Далее произошло нечто необычайное и неожиданное. Предоставленные самим себе, балканские славяне, без помощи России и Европы, освободили себя сами от остатков турецкого ига. И притом, они совершили это с такой быстротой, что Европа не успела {117} опомниться и была поставлена перед совершившимся фактом. Ее угрозы не допустить территориальных изменений и сохранить суверенитет и неприкосновенность турецкой территории были просто отброшены в корзину истории.
Как и было предусмотрено, серия выступлений против Турции началась восстанием в Албании, в Георгиев день 23 апреля 1912 г., с прямым расчетом на поддержку черногорцев.
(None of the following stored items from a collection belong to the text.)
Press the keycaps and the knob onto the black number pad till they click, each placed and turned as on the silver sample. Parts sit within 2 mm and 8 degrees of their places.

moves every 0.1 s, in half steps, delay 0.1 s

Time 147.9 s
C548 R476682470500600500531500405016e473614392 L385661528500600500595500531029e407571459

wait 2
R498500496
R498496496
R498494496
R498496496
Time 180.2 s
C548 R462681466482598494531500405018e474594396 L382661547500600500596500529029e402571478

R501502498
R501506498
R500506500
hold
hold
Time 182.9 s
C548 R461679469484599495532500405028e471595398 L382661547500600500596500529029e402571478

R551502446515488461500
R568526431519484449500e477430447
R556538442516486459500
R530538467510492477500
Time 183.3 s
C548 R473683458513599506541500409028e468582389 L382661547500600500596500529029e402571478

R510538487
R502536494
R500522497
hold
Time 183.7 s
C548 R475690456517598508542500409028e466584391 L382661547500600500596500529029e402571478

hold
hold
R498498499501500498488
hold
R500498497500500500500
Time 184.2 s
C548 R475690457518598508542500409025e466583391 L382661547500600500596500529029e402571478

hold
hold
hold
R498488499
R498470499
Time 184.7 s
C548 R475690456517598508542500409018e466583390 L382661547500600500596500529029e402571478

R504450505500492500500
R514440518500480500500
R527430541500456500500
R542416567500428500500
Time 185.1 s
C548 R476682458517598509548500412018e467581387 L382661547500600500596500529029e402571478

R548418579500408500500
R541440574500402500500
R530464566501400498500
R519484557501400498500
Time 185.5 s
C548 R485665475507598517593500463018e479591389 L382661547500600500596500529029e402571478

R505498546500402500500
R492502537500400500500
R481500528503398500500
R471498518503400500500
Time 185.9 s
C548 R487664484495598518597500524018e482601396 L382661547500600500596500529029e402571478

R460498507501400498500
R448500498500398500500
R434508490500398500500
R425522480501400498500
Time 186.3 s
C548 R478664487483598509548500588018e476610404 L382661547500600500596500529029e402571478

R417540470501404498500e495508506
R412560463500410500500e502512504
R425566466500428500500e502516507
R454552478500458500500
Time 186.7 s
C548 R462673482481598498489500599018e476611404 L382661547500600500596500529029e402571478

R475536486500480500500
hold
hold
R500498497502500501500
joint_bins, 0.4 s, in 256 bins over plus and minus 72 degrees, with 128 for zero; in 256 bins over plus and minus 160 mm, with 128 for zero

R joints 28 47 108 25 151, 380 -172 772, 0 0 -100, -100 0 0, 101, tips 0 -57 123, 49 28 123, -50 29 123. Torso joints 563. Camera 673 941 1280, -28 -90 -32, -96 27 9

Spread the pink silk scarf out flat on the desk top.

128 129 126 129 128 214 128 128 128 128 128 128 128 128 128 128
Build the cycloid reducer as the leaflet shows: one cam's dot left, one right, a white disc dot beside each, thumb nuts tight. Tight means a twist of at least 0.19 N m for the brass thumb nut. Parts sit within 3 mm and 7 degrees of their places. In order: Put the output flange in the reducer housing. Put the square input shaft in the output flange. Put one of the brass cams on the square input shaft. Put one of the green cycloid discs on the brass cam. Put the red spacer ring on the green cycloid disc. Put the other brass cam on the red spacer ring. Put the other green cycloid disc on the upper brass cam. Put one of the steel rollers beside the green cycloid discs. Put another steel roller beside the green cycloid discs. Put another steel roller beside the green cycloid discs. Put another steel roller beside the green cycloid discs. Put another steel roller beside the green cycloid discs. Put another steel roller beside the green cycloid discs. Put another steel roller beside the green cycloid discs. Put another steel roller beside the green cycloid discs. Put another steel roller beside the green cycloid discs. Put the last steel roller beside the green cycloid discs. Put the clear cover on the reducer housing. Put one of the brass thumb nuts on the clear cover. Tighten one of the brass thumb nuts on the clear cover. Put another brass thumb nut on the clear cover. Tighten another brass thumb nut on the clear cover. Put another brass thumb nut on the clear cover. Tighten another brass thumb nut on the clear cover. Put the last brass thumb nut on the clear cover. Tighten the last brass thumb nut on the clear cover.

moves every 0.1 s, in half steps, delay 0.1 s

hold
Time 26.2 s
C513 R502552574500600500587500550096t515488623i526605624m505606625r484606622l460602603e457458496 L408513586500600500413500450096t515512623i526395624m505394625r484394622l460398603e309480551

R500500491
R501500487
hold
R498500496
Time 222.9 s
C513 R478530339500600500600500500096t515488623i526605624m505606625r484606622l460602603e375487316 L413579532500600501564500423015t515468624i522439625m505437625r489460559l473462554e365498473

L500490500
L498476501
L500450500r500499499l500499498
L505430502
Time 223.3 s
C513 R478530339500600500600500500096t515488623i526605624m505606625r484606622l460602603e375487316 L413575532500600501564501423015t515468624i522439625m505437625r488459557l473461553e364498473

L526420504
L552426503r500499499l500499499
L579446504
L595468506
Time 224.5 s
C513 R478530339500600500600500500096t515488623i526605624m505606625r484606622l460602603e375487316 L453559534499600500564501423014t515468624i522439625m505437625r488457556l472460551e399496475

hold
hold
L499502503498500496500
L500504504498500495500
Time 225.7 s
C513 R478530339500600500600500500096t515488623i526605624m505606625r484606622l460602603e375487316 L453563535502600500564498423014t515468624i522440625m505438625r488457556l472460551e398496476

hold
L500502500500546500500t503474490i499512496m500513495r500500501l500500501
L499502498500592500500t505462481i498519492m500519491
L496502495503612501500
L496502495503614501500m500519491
Посланные против албанцев правительственные войска повернулись против комитета "Единения и Прогресса" и потребовали смены кабинета, роспуска палаты и устранения комитета от политики. Угроза похода на Константинополь подействовала (как и в 1908 г.): новый кабинет распустил палату (23 июля). Такое проявление слабости младотурок поощрило противников и послужило к образованию военного балканского союза. Случайно или неслучайно, албанское восстание дало повод и для моей новой поездки на Балканы.